Il est bien peu de monstres qui méritent la peur que nous en avons.
Il est bien peu de monstres qui méritent la peur que nous en avons.
André Gide
Les babines retroussées, le poil dressé, l’œil torve et les crocs brillants sont à la hauteur de la promesse offerte par le panneau « chien méchant » accroché au portail en fer. L’animal me barre la route et je ne peux me retenir de maudire intérieurement ceux qui l’ont négligemment laissé ouvert.
J’hésite à rebrousser chemin. Dans cet instant suspendu, une bascule opère. La partie de moi qui voudrait fuir ou penser est momentanément verrouillée, l’instinct prend le dessus. C’est lui qui m’enseigne à présent. Je me vois pivoter, faire face au chien menaçant et le regarder franchement.
Tu vas peut-être sourire, mais je n’ai pas peur d’un tigre, d’une araignée ni de me retrouver face à un chien enragé. Je n’ai pas non plus peur d’être cambriolée, agressée ou d’être contrôlée par un policier. Je n’ai pas peur de mourir, ni de ce que tu pourrais en penser. Je n’ai pas peur de ce virus dont on ne finit plus de parler, c’est vrai, mais avant de protester ne t’en fais pas, je ne suis pas épargnée.
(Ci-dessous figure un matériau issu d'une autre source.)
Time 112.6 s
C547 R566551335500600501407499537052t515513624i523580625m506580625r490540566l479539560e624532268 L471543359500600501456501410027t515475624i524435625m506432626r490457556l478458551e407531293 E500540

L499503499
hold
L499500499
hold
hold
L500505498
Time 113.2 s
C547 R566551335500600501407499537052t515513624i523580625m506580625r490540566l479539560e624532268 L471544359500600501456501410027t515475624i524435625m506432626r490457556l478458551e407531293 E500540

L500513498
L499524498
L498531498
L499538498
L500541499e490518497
Des peurs j’en ai des tas.
J’ai peur d’une guêpe si elle m’approche d’un peu trop près. J’ai peur de ne pas toujours avoir les bons codes pour discuter ou me comporter en société. J’ai peur que demain ma chienne se fasse opérer. J’ai surtout peur d’être jugée, de te livrer ma vulnérabilité, d’assumer mes accès à d’autres réalités.
Par-dessus tout, j’ai peur d’arriver à la fin de mes jours et de ne pas avoir suffisamment contribué, d’avoir passé trop de temps à me questionner et pas assez à aimer. Voilà longtemps que j’ai des messages dans le cœur dont je ne délivre pas toute la noirceur, par peur que tu sois déçu, que tu ne m’aimes plus. Car ma plus grande peur, c’est de te montrer qui je suis. Et qui je suis, ça n’est pas que la version indépendante, brillante, épanouie.
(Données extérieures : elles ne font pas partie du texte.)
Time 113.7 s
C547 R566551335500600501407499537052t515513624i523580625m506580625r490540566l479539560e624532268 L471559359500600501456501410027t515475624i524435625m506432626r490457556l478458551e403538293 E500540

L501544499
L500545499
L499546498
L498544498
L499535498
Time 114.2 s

Il y a quelques années, j’ai vécu une extraordinaire plongée. J’ai touché le fond de mon être, et mon monde s’est retourné. Sidérée de constater que ce fond était en fait un pont qui me reliait au monde des autres, qui me permettait de voir, d’entendre et de comprendre ce qui les traverse avec une nouvelle acuité. Peur d’être folle, peur d’être seule, peur d’être rejetée ou inadaptée… Des peurs j’en ai traversé des pires et des meilleures.
Aujourd’hui, je n’ai rien contre la peur, je refuse juste qu’elle soit mon moteur. Partout où elle règne, je ne suis pas libre de dire, de faire, d’oser. Quoi qu’il en coûte, j’ai décidé de ne plus me cacher. L’heure est venue de laisser sortir ce qui a été gardé dedans depuis trop longtemps. Et ce n’est pas qu’une promesse de déconfinement !
Je me tiens toujours debout devant le molosse, mes yeux plantés dans les siens. Je n’essaye pas de l’amadouer ni de l’intimider. Je reste là, à l’observer. Par mon regard neutre, j’informe le gardien féroce que je le vois pour ce qu’il est. Il s’agite, se rapproche, s’éloigne avec nervosité, puis se tient silencieux, l’air décontenancé. Il finit par gémir, se coucher et me regarder passer, inoffensif et résigné.
Oui la peur est bien là, prête à surgir et à nous paralyser. Nous n’aurons plus à nous en libérer dès lors que nous lui donnerons le droit d’exister. Quand je la vois désormais je fais le choix de l’embrasser, de trembler et… d’avancer.